The motivation for developing another DFS was that existing implementations, and especially the popular HDFS, make (in my opinion) unfortunate compromises to gain speed:

• The metadata is not well protected. Although the metadata is saved to disk and usually also replicated to another computer, these "safety copies" lag behind. In the case of an outage, data loss is common (HDFS even fails fatally when the disk fills up). Given the amount of data, this is not acceptable. It's like a local filesystem without journaling.
   
• The name node protocol is too simplistic, and because of this, DFS implementations need ultra-high-speed name node implementations (at least several 10000 operations per second) to manage larger clusters. Another consequence is that only large block sizes (several megabytes) promise decent access speeds, because this is the only implemented strategy to reduce the frequency of name node operations.
   
• Unless you can physically separate the cluster from the rest of the network, security is a requirement. It is difficult to provide, however, mainly because the data nodes are independently accessed, and you want to avoid that data nodes have to continuously check for access permissions. So the compromise is to leave this out in the DFS, and rely on complicated and error-prone configurations in network hardware (routers and gateways).

I'm not saying that HDFS is a bad implementation. My point is only that there is an alternative where safety and security are taken more seriously, and that there are other ways to get high speed than those that are implemented in HDFS.

Using SSDs for transacted metadata stores

PlasmaFS starts at a different point. It uses a data store with full transactional support (right now this is PostgreSQL, just for development simplicity, but other, and more light-weight systems could also fill out this role).

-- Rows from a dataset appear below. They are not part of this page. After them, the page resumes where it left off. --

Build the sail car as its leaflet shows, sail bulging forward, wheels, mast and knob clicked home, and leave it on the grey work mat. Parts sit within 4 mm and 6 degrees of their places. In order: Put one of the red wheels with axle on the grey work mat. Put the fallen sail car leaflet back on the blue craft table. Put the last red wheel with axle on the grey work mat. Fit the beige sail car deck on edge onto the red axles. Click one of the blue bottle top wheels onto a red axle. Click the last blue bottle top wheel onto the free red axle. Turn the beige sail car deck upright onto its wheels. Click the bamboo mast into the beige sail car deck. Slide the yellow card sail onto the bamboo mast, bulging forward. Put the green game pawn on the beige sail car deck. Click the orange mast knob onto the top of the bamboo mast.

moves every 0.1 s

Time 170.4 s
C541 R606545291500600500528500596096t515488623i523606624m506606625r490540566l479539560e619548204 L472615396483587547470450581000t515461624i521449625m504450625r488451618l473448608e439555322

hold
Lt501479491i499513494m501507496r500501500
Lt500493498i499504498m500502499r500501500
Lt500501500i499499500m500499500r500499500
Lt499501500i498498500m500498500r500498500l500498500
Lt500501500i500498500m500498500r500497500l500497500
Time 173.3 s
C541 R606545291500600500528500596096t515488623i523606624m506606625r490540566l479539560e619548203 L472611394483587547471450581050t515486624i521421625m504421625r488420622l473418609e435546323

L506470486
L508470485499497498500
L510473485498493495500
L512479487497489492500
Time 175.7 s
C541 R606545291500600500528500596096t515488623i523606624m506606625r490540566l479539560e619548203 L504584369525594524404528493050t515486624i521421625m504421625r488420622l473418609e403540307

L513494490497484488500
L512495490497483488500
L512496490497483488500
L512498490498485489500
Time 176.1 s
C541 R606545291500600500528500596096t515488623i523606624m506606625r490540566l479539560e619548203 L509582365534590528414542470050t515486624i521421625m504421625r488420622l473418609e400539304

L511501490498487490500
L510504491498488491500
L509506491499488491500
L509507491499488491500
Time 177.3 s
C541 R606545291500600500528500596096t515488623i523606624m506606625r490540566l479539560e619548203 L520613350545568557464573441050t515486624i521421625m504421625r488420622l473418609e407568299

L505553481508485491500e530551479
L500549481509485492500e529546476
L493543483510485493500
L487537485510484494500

This includes:

• Data are made persistent in a way so that full ACID support is guaranteed (remember, the ACID properties are atomicity, consistency, isolation, and durability).
• For keeping replicas synchronized, we demand support for two-phase commit, i.e. that transactions can be prepared before the actual commit with the guarantee that the commit is fail-safe after preparation. (Essentially, two-phase commit is a protocol between two database systems keeping them always consistent.)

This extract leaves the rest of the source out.